Я успеваю остановить дверь до того, как она захлопнется, и поднимаюсь по лестнице на четвертый этаж.
Дверь Дэниелы в самом конце коридора.
Стучу. Жду.
Ответа нет.
Выхожу в вестибюль, раздумывая, что делать дальше. Ждать здесь ее возвращения? А если ее нет в городе? И что она подумает, если, вернувшись в квартиру, увидит меня болтающимся у дома, как какого-нибудь маньяка?
Подходя к выходу, замечаю доску объявлений, сплошь покрытую листочками – тут и извещения об открытии художественных галерей, и объявления о предстоящих книжных чтениях, и уведомления о поэтических состязаниях.
В глаза бросается самый большой флаер, помещенный в центре доски. Это даже не простая листовка, а афиша с рекламой выставки Дэниелы Варгас в галерее под названием «ШАРМ».
Я останавливаюсь, отыскиваю дату открытия.
Пятница, 2 октября.
Сегодня.
Выхожу на улицу – снова дождь.
Останавливаю такси.
Галерея находится в десятке кварталов от дома, и к тому моменту, когда мы выезжаем на Деймен-авеню, нервы у меня уже натянуты до предела.
Я выхожу из машины и присоединяюсь к хипстерского вида толпе, марширующей под холодным моросящим дождем.
«ШАРМ» размещается в здании бывшей фасовочно-упаковочной фабрики, превращенном ныне в художественную галерею, и очередь желающих попасть внутрь разрослась на полквартала.
Ожидание растягивается до сорока пяти минут, после чего я, несчастный и продрогший под дождем, плачу пятнадцать долларов за входной билет и вместе с группой из десяти человек вхожу в вестибюль. На круговой стене выложены гигантские, в стиле граффити, буквы, составляющие имя и фамилию Дэниелы.
За те пятнадцать лет, что мы вместе, я побывал на многих ее выставках, но никогда не испытывал ничего подобного.
Из скрытой в стене двери выходит худощавый, с бородкой мужчина.
Свет меркнет.
– Я – Стив Конколи, – представляется он, – продюсер того, что вы пришли посмотреть. – Он отрывает пластиковый пакет от диспенсера у двери. – Телефоны складываем в мешочек. Вам вернут их на выходе.
Пакет идет по кругу, наполняясь мобильниками.
– Несколько слов о том, что вы увидите в следующие десять минут вашей жизни. – Художник просит оставить на потом интеллектуальные интерпретации и постараться принять инсталляцию эмоционально. – Добро пожаловать на «Сплетение»!

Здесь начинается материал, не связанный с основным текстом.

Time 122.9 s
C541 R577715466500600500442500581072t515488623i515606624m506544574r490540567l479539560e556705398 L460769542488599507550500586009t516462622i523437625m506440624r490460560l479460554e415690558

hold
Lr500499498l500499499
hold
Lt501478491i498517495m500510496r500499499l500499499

Конколи забирает пакет с телефонами и открывает дверь.
Я вхожу последним.
В первые секунды мы сбиваемся в кучку в темном, ограниченном пространстве. Дверь захлопывается с гулким эхом, разбегающимся по просторному, напоминающему склад помещению, и все погружается во мрак.
Где-то вверху появляются тусклые пятнышки света.
Звезды.
Выглядят они поразительно настоящими и как будто тлеют. Одни близко, другие далеко, и каждые несколько секунд та или другая срывается и пронзает пустоту, оставляя мерцающий след.

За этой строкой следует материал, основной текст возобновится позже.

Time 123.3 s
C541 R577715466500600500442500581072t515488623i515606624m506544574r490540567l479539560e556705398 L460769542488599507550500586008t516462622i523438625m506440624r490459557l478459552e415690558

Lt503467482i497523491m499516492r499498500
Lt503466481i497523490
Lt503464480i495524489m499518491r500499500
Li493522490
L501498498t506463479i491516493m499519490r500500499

И вот я уже вижу то, что лежит впереди.
– Господи!.. – выдыхает кто-то в нашей группе.
Это лабиринт, построенный из плексигласа и тянущийся, благодаря какому-то визуальному эффекту, в бесконечность под вселенной звезд.
Через панели пробегает волнистая рябь света.
Наша группа нестройно движется вперед.
Входов в лабиринт пять, и я стою у центрального, смотрю, как другие расходятся по разным дорожкам.
Мое внимание привлекает какой-то негромкий звук. Это не столько музыка, сколько белый шум, что-то вроде телевизионных помех – глубокое, ровное шипение.
Выбрав вход, я вступаю в лабиринт. Транспарентность исчезает.
Плексиглас залит почти слепящим светом. Свет повсюду, даже под ногами.
Проходит минута, и на некоторых панелях возникает ряд закольцованных образов.
Я иду дальше.
Попадаю в тупики.
В слепые повороты.
Видеоряд на панелях ускоряется.
Свет гаснет.
Звезды возвращаются.
Я снова смотрю через плексиглас, только теперь через какой-то цифровой фильтр – статика, роящиеся насекомые и падающий снег, – отчего мои спутники в лабиринте напоминают силуэты, бредущие по бесконечной пустоши.
И вопреки смятению и страху последних двадцати четырех часов, а может быть, именно из-за всего пережитого, то, что я вижу в этот момент, прорывается ко мне и бьет в полную силу.
Я смотрю на других в лабиринте, и у меня такое чувство, что мы не только не в одном помещении, но даже и не в одном пространстве.
Мы в разных, разъединенных мирах и движемся каждый в своем направлении.